Stay positive and stay above the battles.
PS. Take care of you and you won't have to go looking for boys - they'll come looking for you! :)
alchinastarr
Jan 11, 2008, 01:35 PM
ok so im an 8th grader with a lot of problems... #1 i hate myself, and everything about me, im fat, ugly, stupid, and nobody likes me. #2 this means i have no confidence in myself #3 but sometimes i feel like this isnt true because i have ppl who supossedly luv me and like im an active member of my schools community but it not enough. I mean i suck my stomach in all day and cry myself to sleep almost everynight.
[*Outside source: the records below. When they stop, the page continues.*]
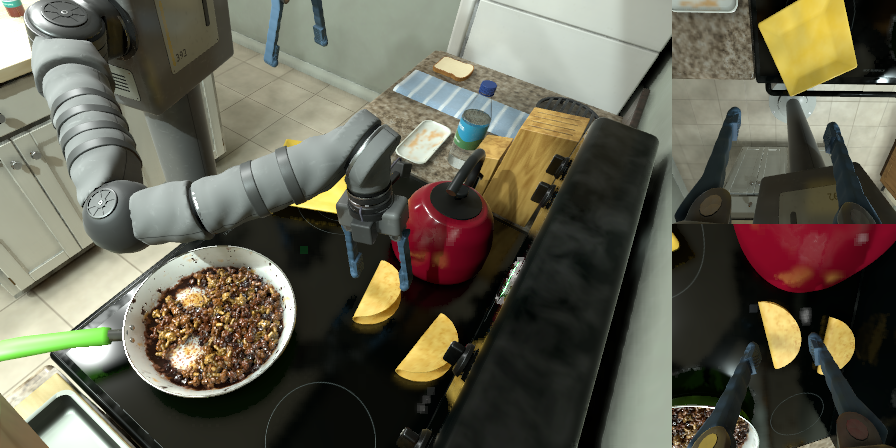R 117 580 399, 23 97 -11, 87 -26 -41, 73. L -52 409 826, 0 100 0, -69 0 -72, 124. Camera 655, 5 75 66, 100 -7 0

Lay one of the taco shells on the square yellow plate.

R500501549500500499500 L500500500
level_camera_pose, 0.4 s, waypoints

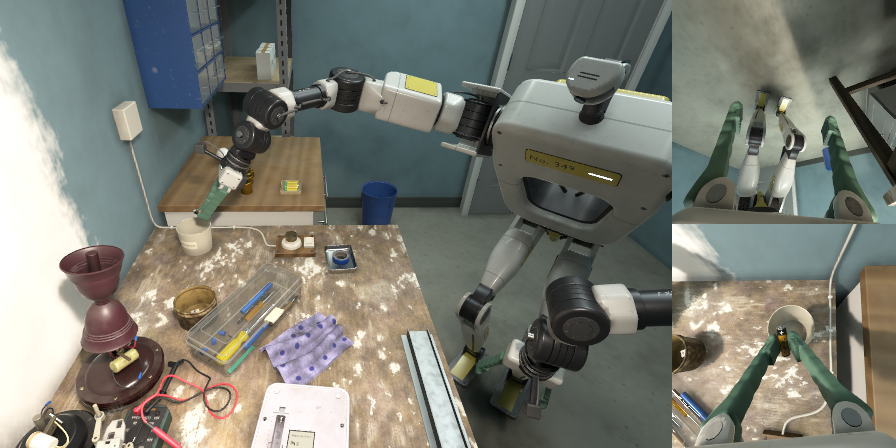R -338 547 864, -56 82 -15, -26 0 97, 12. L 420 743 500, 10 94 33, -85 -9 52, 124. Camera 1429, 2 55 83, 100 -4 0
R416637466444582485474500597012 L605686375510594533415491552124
And then theres this whole issue of boys, im 13 and never had a boyfriend i think im about the only girl in my grade... i also have never kissed anybody again only girl in my grade and then i mean im happy for my friends when they get boyfriends and things like my friend just got a new boyfriend and shes telling me how happy she is and you kno but then i feel even worse about myself after words and right now i feel like **** because im a loser and idk im 5"5 and am 150 and its not like i dont exercise because i play basketball, volleyball, softball, golf, swimming, water polo, and i ski and snowboard so idk what my problem is and i try to eat right i do but i mean who dosent have an ice cream one a week i mean i dont kno!!!!!!! I NEED HELP ESPECIALLY WITH THE BOY SITUATION!!!!!!!!!!!! PLEASE
I know how you feel! I didn't kiss a boy until the end of my eighth grade year on graduation day. But don't worry, it will happen! P.S. I don't have a boyfriend either and I'm 15
alchinastarr
Jan 11, 2008, 01:36 PM
I know how you feel, I didn't have my first kiss until the end of my eighth grade year at graduation, and I'm 15! I still don't have a boyfriend. I suck my stomach in too. I do everything that you do.